Thank you, buffalo. That was clear enough.

 

[Bradskii]

Bradskii:

You still can’t grasp that there are two sides to the coin. Different species by definition can reproduce within their own species but cannot outside of their own species.

Group A and Group B are isolated and no longer can reproduce. This lineage splitting we call speciation (and you call macro evolution). There is a loss of a function once had. Group A did not gain a new function for they still can reproduce within Group A just like they did before they split from Group B. Same for Group B.

Why is this so hard for you…

There is a Group A. For whatever reason, the species starts to split into two. And let’s face it, this doesn’t happen over the weekend. So we have the beginning of a group that will eventually become Group B. Call them a mixture of each. They are Group A/B. A mixture of each.

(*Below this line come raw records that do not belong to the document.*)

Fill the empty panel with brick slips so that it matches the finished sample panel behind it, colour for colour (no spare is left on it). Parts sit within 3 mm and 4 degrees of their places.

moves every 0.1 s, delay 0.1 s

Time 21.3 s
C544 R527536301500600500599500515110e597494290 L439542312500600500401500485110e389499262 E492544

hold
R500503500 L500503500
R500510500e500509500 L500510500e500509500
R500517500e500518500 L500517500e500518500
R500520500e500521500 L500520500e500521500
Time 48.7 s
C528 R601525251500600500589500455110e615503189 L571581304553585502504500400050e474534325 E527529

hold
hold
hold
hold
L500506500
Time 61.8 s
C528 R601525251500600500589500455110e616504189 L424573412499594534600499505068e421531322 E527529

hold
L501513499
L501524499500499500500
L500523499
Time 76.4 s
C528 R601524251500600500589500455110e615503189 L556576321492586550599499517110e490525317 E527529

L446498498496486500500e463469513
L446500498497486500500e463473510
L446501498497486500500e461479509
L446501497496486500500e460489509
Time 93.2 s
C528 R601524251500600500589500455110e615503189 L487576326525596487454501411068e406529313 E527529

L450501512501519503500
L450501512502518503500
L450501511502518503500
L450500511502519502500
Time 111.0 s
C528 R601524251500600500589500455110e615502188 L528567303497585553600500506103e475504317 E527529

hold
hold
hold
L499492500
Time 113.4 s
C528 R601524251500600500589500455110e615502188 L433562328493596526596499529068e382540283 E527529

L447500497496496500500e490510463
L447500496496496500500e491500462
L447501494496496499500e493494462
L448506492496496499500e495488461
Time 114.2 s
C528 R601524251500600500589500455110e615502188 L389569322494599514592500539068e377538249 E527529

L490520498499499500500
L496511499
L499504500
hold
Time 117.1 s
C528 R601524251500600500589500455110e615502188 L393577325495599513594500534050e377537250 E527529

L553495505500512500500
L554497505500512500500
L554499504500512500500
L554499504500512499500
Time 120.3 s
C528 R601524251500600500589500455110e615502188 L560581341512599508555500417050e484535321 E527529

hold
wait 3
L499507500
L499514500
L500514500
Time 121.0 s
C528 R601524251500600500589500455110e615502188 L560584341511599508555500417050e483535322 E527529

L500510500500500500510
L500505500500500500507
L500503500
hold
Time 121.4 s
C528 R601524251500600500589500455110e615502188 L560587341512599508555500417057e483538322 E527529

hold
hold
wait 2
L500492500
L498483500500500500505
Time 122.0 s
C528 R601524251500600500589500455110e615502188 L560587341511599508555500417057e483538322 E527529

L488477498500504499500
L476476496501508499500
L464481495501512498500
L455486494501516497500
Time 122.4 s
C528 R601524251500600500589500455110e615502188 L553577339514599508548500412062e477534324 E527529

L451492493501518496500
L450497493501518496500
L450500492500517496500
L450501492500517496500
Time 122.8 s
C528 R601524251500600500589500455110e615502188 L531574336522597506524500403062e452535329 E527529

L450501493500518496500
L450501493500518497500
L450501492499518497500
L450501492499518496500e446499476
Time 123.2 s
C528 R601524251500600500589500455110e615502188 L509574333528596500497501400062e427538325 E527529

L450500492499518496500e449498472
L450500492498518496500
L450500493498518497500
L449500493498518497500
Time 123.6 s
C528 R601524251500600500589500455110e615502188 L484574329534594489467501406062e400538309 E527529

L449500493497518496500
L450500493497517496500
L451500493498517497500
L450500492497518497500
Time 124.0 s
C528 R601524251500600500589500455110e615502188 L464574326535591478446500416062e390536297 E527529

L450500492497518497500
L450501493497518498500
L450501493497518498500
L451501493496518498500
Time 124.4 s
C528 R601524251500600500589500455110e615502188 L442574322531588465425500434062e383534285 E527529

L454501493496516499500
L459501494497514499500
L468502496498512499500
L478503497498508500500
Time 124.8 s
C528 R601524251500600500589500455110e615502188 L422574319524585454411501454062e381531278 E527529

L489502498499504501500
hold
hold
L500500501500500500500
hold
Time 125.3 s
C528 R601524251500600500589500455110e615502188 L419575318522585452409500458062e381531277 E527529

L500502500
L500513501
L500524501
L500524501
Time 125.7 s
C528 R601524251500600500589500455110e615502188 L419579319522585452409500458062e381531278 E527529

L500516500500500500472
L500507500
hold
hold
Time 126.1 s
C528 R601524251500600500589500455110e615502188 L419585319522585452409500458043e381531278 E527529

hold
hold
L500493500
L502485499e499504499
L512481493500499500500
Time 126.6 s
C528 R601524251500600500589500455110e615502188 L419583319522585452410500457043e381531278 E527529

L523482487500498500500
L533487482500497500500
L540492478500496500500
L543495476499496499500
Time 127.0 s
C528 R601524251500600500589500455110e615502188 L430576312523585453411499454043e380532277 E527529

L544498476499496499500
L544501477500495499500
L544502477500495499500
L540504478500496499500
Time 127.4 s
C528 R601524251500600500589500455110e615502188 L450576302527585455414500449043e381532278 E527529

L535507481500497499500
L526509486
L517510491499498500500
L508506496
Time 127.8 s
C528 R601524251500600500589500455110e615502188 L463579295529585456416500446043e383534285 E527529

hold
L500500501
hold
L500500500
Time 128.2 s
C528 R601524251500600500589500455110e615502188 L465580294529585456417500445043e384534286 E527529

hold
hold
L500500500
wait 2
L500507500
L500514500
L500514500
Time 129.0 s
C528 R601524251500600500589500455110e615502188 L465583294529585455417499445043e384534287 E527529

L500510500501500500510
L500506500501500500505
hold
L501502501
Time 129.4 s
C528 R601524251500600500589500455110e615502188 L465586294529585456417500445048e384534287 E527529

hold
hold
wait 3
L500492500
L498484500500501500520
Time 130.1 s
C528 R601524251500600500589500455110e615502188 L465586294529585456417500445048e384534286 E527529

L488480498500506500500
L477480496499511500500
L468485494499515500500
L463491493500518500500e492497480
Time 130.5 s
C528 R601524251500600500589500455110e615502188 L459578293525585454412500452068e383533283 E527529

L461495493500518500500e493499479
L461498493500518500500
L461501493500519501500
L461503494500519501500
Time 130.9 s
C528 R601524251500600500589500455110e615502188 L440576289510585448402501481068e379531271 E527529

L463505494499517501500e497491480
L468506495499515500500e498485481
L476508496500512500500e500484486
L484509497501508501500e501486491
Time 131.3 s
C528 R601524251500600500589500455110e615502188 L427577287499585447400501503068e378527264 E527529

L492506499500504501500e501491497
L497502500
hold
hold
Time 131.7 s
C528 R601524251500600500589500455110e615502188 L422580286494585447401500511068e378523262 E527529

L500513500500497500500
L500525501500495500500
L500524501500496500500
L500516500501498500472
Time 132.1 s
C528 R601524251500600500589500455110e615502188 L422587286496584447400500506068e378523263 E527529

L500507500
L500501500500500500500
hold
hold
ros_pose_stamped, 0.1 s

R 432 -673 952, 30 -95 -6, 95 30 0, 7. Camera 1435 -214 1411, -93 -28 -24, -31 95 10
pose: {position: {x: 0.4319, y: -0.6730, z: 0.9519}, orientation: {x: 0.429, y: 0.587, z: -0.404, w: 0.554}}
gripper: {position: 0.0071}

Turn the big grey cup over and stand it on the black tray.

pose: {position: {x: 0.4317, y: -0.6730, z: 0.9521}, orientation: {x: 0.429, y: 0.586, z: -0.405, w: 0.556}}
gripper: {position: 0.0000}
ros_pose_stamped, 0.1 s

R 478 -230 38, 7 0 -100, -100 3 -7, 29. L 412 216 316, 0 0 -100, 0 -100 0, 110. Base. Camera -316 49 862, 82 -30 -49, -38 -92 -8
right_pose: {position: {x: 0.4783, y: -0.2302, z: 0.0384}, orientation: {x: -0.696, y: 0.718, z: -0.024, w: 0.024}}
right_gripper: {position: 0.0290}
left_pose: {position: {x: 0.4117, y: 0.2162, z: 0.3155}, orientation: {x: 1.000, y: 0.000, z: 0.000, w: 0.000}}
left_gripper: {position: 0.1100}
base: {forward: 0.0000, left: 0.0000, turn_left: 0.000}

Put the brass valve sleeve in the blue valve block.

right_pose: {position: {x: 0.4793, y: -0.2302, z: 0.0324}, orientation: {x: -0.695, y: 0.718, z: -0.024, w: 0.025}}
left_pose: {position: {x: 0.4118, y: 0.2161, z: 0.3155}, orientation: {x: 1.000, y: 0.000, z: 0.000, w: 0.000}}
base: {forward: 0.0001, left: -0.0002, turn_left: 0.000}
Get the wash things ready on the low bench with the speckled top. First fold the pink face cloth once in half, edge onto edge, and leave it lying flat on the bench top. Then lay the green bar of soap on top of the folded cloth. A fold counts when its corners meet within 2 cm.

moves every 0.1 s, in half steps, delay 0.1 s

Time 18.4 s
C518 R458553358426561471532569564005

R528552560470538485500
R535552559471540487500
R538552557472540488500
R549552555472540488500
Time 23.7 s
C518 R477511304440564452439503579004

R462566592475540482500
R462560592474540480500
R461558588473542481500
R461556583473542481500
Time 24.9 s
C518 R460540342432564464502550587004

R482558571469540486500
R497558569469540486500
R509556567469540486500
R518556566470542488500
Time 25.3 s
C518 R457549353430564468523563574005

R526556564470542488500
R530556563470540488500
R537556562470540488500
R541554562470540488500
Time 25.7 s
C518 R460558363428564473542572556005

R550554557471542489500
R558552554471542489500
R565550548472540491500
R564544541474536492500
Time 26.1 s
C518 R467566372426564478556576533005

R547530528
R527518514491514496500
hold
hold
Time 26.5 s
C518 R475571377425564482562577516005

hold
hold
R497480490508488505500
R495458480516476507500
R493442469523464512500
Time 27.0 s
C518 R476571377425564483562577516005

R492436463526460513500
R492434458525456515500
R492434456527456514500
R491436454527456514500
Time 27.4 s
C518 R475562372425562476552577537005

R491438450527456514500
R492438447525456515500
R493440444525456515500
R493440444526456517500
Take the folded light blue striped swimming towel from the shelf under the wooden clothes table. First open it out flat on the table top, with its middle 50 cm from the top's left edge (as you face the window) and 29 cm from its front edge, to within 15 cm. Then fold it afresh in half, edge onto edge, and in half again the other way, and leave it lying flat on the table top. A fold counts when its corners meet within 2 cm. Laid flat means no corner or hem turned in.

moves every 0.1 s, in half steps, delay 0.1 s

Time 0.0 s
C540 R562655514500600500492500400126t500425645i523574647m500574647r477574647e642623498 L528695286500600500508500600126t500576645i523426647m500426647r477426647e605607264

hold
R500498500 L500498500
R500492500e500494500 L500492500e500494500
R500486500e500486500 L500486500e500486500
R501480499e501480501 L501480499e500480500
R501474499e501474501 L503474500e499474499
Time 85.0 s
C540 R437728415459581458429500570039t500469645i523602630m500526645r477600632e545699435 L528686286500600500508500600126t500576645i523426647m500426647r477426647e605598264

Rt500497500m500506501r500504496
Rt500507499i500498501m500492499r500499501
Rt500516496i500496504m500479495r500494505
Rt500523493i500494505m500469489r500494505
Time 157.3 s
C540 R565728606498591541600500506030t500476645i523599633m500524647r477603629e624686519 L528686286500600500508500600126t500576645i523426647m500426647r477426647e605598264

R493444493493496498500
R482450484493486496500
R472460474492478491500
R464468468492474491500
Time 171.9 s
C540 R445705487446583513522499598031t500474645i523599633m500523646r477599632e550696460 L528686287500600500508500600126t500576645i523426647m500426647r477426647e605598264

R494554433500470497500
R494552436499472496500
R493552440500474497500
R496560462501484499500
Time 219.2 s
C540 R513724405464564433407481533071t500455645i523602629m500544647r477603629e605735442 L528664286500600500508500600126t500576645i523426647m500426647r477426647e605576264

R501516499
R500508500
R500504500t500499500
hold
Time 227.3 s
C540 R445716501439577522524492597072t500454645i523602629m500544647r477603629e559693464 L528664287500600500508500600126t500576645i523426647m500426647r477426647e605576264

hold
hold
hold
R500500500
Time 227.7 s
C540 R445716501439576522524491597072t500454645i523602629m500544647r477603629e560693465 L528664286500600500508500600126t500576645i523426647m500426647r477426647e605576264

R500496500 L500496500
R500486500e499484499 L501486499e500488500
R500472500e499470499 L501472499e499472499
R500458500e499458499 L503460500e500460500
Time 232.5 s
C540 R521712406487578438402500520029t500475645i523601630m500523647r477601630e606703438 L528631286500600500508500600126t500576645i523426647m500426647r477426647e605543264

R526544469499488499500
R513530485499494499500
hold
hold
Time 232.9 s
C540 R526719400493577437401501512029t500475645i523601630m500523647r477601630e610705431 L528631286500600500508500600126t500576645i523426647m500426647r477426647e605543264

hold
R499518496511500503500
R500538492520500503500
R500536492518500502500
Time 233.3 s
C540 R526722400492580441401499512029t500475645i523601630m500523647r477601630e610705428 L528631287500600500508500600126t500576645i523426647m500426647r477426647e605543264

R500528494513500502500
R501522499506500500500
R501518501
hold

Can Group A interbreed. Yes, obviously.
Can Group A/B interbreed. Yes, obviously.
Can Group A breed with Group A/B. Yes, at this stage.

So there’s lots of breeding going on here but we can see that neither group has lost anything. Good so far?

Now Group A/B continues it’s drift away from Group A and becomes a different species: Group B.

Can Group A interbreed? Yes, obviously.
Can Group B interbreed? Yes, obviously.

Now pay attention to this. It’s the important bit…

Can Group A breed with Group B? No - they have lost the ability to breed with the evolving group.
Can Group B breed with Group A? No, They have lost the ability to breed with the group that is not evolving.

Well, looks like a score draw to me!

And to repeat the bit that you have never been able to grasp: As your ancestors gradually split from Austalopithicus afarensis to become Homo sapien, Lucy gradually lost her ability to breed with your ancestors and they gradually lost their ability to breed with her.

Clear?

 

[edwest211]

No, not at all. I edit and write fiction for a living. Those stories need to be plausible. I need to have a good grasp of science, including fringe science, to make that happen. I don’t think that story would hold up in fiction.

 

[buffalo]

Can Group A breed with Group B? No - they have lost the ability to breed with the evolving group.
Can Group B breed with Group A? No, They have lost the ability to breed with the group that is not evolving.

LOL
Can Group A breed with Group B? No - they have lost the ability to breed with the devolving group.
Can Group B breed with Group A? No, They have lost the ability to breed with the group that is not devolving.

 

[Bradskii]

No, not at all. I edit and write fiction for a living. Those stories need to be plausible. I need to have a good grasp of science, including fringe science, to make that happen. I don’t think that story would hold up in fiction.

I really can’t see this happening, but we’d all like to see what you write. I’d pay good money for it!

Name a reasonable price and I will donate it to the charity of your choice.